O zaman, Fredric Jameson adının muhtemelen Güney Kaliforniya’da saklanan Mitteleuropa’dan gelme bir mülteci olan Hans-Georg Kaufmann veya Karl Gluckstein’ın takma adı olduğuna ikna oldum. Ancak beni sonradan utangaçlık olduğunu öğrendiğim bir kabalıkla karşılayan adam, Tim Walz kadar Amerikalıydı, Walz’ın o sırada bir kadeh şarap eşliğinde en son Çek romanlarını okumak için sıvışmadığından şüpheleniyordu insan. ‘Şuna bak’ ve ‘vay anasını’ gibi ifadeler kullanır, kot pantolon giyer, turf’n surf yemekten hoşlanır ve soylu Fransız entelektüellerinin huzurunda açıkça rahatsız olurdu, güler yüzlü, dışa dönük Umberto Eco’yu tercih ederdi. Bütün bunlar yeterince otantikti; ancak o aynı zamanda, onun gibi yaratıkların kılık değiştirerek görünmelerinin iyi olacağının tavsiye edildiği bir uygarlıkta bir entelektüeldi. Aynı şey, bir iletişim biçimi olduğu kadar bir maske işlevi de gören edebi üslubunun görkemli retoriği için de söylenebilir. Jameson, Kuzey Carolina kırsalında keçiler ve tavuklarla çevrili, çocuk sesleriyle dolu ücra bir çiftlik evinde yaşarken dünyayı dolaşan (daha sonra Çin ve Avustralya’da buluşacaktık), bazı açılardan kamusal alana atılmış özel bir adamdı. Çocuklar onun için özellikle değerliydi ve arkasında erkek ve kız torunlarından oluşan gerçek bir tabur bıraktı.

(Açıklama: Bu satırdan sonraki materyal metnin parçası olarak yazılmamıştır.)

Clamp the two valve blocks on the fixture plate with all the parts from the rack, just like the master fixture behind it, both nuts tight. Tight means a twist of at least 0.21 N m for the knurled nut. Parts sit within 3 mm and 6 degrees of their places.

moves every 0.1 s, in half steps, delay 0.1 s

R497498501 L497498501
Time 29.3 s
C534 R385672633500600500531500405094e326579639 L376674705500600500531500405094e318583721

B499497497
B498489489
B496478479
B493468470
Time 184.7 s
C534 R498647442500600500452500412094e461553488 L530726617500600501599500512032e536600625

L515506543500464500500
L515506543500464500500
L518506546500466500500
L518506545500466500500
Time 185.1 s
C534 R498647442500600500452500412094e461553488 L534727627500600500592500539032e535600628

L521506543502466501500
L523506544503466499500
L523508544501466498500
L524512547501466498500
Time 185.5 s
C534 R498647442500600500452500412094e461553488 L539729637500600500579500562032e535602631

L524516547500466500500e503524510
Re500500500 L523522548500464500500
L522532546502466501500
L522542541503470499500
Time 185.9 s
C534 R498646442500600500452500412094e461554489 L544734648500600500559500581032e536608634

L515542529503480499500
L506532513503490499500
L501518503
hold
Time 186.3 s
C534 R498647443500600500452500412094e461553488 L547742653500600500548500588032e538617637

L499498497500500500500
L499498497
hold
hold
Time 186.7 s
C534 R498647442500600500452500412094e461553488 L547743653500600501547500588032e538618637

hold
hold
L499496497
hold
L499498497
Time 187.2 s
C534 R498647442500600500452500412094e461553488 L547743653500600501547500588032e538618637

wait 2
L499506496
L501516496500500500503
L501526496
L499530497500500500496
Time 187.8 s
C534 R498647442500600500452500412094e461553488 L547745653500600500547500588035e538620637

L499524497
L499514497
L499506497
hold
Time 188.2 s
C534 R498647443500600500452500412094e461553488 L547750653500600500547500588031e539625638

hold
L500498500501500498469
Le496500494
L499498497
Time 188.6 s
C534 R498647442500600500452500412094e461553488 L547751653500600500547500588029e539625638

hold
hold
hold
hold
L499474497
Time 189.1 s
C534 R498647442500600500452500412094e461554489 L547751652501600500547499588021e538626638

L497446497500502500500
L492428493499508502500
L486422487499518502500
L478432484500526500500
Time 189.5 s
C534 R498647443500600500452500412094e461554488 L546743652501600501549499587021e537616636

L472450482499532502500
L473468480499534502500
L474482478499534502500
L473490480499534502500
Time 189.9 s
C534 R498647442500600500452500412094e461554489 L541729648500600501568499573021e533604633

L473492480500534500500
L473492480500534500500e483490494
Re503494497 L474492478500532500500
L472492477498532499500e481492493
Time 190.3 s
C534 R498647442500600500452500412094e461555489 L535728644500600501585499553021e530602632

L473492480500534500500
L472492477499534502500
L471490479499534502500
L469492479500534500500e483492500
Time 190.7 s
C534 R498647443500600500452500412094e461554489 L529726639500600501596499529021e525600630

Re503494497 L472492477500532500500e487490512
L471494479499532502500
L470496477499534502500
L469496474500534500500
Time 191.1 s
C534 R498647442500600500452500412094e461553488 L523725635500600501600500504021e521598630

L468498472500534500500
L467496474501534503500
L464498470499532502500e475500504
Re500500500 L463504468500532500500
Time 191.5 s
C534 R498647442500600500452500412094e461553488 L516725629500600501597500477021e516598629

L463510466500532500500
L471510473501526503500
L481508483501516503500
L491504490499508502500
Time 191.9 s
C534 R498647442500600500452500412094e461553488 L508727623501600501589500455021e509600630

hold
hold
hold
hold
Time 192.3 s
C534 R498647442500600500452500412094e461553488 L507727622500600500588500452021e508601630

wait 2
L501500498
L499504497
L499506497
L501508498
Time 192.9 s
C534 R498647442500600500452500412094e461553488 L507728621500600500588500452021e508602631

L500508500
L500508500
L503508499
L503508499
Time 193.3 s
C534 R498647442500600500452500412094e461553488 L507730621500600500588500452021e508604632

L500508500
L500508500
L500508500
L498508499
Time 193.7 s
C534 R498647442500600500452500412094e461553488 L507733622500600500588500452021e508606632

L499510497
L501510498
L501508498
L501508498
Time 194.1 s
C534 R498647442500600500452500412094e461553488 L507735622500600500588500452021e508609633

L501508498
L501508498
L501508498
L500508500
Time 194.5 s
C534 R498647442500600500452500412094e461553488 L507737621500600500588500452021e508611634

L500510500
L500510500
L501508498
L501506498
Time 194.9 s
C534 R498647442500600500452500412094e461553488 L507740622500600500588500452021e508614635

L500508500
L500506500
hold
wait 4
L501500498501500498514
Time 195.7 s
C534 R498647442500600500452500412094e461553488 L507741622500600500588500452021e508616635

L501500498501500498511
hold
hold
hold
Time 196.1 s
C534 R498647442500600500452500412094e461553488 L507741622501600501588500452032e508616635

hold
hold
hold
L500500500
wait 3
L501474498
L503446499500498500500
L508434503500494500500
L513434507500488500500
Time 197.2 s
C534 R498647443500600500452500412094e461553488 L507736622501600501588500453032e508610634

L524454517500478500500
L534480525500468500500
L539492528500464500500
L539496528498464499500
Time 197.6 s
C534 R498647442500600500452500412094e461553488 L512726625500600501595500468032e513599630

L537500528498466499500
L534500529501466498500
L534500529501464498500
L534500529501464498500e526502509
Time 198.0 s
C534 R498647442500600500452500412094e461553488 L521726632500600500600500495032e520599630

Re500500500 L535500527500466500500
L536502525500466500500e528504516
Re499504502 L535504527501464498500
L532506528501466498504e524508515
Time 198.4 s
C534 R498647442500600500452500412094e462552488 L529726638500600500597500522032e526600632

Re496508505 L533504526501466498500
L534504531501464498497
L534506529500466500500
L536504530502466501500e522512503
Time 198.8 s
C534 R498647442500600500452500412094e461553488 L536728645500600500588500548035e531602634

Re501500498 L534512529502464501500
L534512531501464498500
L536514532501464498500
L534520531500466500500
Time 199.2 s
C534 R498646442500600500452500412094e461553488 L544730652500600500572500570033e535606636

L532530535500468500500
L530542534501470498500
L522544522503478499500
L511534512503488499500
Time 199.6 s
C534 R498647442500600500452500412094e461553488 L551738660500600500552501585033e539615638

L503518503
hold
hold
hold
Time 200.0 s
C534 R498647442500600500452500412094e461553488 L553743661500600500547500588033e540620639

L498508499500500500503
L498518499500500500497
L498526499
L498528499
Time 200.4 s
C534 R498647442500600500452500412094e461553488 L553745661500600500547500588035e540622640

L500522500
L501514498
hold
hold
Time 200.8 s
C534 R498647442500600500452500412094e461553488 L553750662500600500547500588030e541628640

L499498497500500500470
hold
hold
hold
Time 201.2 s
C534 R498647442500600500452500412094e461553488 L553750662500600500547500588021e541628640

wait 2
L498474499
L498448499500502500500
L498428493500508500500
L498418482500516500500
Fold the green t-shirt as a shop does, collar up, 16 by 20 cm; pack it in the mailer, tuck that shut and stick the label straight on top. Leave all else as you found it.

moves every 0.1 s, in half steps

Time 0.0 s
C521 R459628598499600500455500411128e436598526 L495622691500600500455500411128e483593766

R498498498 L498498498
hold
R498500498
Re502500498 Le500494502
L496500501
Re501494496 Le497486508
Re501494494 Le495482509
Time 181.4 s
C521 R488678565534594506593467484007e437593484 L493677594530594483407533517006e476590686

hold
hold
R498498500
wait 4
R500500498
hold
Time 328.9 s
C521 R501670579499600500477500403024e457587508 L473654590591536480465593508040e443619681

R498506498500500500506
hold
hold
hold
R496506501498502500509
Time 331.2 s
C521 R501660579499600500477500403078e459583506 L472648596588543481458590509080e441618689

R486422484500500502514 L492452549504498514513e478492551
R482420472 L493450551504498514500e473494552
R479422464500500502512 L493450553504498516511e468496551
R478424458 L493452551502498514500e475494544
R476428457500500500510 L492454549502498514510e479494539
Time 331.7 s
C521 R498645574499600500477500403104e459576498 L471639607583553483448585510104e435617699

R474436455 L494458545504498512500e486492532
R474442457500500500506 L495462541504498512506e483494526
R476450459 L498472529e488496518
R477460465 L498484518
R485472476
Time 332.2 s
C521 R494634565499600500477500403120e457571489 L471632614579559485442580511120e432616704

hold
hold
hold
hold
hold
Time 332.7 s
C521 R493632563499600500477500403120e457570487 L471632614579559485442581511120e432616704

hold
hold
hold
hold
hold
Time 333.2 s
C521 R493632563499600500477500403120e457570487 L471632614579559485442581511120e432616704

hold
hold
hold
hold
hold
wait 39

‘Kültür eleştirmeni’ terimi estetik, felsefe, sosyoloji, antropoloji, psikanaliz, siyaset teorisi ve benzerlerini kapsayan ve henüz onu karşılayacak yeterli bir isme sahip olmadığımız türden entelektüel çalışma için sadece geçici bir tanımlama olsa da, şüphesiz zamanının en büyük kültür eleştirmeniydi. Film ve mimariden resim ve bilim kurguya kadar beşeri bilimler alanında ilgisini çekmeyen hiçbir şey yoktu ve gezegendeki herkesten daha fazla kitap okumuş gibi görünüyordu. Parmenides hakkında olduğu kadar postmodernizm hakkında da konuşabilirdi ve Stanley Kubrick’in Thackeray’e ait kimsenin duymadığı belirsiz bir romanından uyarlanan Barry Lyndon filmi ortaya çıktığında, öğrencilerinden biri kendinden emin bir şekilde ‘Fred bunu okumuş olmalı ‘ demişti ve muhtemelen haklıydı.
Yüksek bir Avrupa duyarlılığı ile birleşen doymak bilmez bir Amerikan enerjisine sahipti. Cümlelerin biçimiyle ilgilenmeyen hiçbir Marksist eleştirinin fazla bir değeri olmadığını savunurdu. Bir anlatısal dönemeçte veya şiirsel ton değişiminde bütün bir ideolojik stratejiyi tespit edebilirdi. Ancak postmodern kültür üzerine yazdığı klasik denemesinde olduğu gibi, bütün bir medeniyetin nabzını da tuttu.
Edebiyat eleştirmenlerinin bugünlerde pek toplumsal bir işlevi yok. Jameson’ın başarısının bir parçası da, böylesine mütevazı akademik figürlerin bir kez daha nasıl kamusal entelektüeller, etkileri edebiyat çalışmalarının geleneksel sınırlarının çok ötesine yayılan erkekler ve kadınlar haline gelebileceğini bizlere göstermiş olmasıdır. Amorf ‘teori’ kelimesinin ifade etmeye başladığı şey budur ve Jameson onun en iyi teorisyendi.